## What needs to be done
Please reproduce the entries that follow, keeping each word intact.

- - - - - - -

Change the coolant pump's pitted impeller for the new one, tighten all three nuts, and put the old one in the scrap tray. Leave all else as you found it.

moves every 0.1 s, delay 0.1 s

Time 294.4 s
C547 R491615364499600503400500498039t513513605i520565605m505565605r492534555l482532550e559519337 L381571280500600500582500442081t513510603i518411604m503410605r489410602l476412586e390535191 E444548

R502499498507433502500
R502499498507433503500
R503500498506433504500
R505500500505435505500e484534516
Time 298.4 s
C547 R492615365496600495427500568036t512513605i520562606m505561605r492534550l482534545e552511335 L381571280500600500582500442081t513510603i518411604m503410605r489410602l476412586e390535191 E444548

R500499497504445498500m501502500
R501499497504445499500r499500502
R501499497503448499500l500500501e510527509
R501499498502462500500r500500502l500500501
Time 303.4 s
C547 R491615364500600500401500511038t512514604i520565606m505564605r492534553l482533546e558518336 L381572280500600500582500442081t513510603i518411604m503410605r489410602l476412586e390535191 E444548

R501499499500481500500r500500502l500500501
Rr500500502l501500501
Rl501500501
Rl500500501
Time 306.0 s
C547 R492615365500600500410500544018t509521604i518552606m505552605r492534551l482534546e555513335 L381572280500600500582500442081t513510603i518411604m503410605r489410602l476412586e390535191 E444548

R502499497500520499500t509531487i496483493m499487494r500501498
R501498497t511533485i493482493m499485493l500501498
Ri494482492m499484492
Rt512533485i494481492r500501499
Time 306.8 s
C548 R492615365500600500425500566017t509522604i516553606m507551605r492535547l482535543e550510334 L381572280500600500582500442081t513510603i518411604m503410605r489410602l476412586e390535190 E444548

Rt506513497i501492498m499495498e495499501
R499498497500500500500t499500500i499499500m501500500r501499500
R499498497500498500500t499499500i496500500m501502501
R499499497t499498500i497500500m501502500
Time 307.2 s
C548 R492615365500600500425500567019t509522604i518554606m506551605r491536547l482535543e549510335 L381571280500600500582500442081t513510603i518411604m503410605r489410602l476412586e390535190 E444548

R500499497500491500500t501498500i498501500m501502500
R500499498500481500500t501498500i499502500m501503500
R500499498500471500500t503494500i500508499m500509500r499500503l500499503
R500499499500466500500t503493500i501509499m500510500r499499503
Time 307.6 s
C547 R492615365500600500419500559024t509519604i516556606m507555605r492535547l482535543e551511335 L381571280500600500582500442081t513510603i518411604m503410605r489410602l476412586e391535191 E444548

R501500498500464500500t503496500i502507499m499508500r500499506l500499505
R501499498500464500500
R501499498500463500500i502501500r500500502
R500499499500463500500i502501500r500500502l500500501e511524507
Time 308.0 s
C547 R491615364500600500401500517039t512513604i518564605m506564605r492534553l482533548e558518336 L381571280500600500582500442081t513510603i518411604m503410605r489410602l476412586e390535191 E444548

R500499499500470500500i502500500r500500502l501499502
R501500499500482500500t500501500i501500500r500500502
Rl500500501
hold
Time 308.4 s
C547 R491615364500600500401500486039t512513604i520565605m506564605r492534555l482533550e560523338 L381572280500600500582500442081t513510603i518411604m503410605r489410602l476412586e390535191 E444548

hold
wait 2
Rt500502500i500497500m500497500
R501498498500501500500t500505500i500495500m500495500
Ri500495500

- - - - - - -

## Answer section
Change the coolant pump's pitted impeller for the new one, tighten all three nuts, and put the old one in the scrap tray. Leave all else as you found it.

moves every 0.1 s, delay 0.1 s

Time 294.4 s
C547 R491615364499600503400500498039t513513605i520565605m505565605r492534555l482532550e559519337 L381571280500600500582500442081t513510603i518411604m503410605r489410602l476412586e390535191 E444548

R502499498507433502500
R502499498507433503500
R503500498506433504500
R505500500505435505500e484534516
Time 298.4 s
C547 R492615365496600495427500568036t512513605i520562606m505561605r492534550l482534545e552511335 L381571280500600500582500442081t513510603i518411604m503410605r489410602l476412586e390535191 E444548

R500499497504445498500m501502500
R501499497504445499500r499500502
R501499497503448499500l500500501e510527509
R501499498502462500500r500500502l500500501
Time 303.4 s
C547 R491615364500600500401500511038t512514604i520565606m505564605r492534553l482533546e558518336 L381572280500600500582500442081t513510603i518411604m503410605r489410602l476412586e390535191 E444548

R501499499500481500500r500500502l500500501
Rr500500502l501500501
Rl501500501
Rl500500501
Time 306.0 s
C547 R492615365500600500410500544018t509521604i518552606m505552605r492534551l482534546e555513335 L381572280500600500582500442081t513510603i518411604m503410605r489410602l476412586e390535191 E444548

R502499497500520499500t509531487i496483493m499487494r500501498
R501498497t511533485i493482493m499485493l500501498
Ri494482492m499484492
Rt512533485i494481492r500501499
Time 306.8 s
C548 R492615365500600500425500566017t509522604i516553606m507551605r492535547l482535543e550510334 L381572280500600500582500442081t513510603i518411604m503410605r489410602l476412586e390535190 E444548

Rt506513497i501492498m499495498e495499501
R499498497500500500500t499500500i499499500m501500500r501499500
R499498497500498500500t499499500i496500500m501502501
R499499497t499498500i497500500m501502500
Time 307.2 s
C548 R492615365500600500425500567019t509522604i518554606m506551605r491536547l482535543e549510335 L381571280500600500582500442081t513510603i518411604m503410605r489410602l476412586e390535190 E444548

R500499497500491500500t501498500i498501500m501502500
R500499498500481500500t501498500i499502500m501503500
R500499498500471500500t503494500i500508499m500509500r499500503l500499503
R500499499500466500500t503493500i501509499m500510500r499499503
Time 307.6 s
C547 R492615365500600500419500559024t509519604i516556606m507555605r492535547l482535543e551511335 L381571280500600500582500442081t513510603i518411604m503410605r489410602l476412586e391535191 E444548

R501500498500464500500t503496500i502507499m499508500r500499506l500499505
R501499498500464500500
R501499498500463500500i502501500r500500502
R500499499500463500500i502501500r500500502l500500501e511524507
Time 308.0 s
C547 R491615364500600500401500517039t512513604i518564605m506564605r492534553l482533548e558518336 L381571280500600500582500442081t513510603i518411604m503410605r489410602l476412586e390535191 E444548

R500499499500470500500i502500500r500500502l501499502
R501500499500482500500t500501500i501500500r500500502
Rl500500501
hold
Time 308.4 s
C547 R491615364500600500401500486039t512513604i520565605m506564605r492534555l482533550e560523338 L381572280500600500582500442081t513510603i518411604m503410605r489410602l476412586e390535191 E444548

hold
wait 2
Rt500502500i500497500m500497500
R501498498500501500500t500505500i500495500m500495500
Ri500495500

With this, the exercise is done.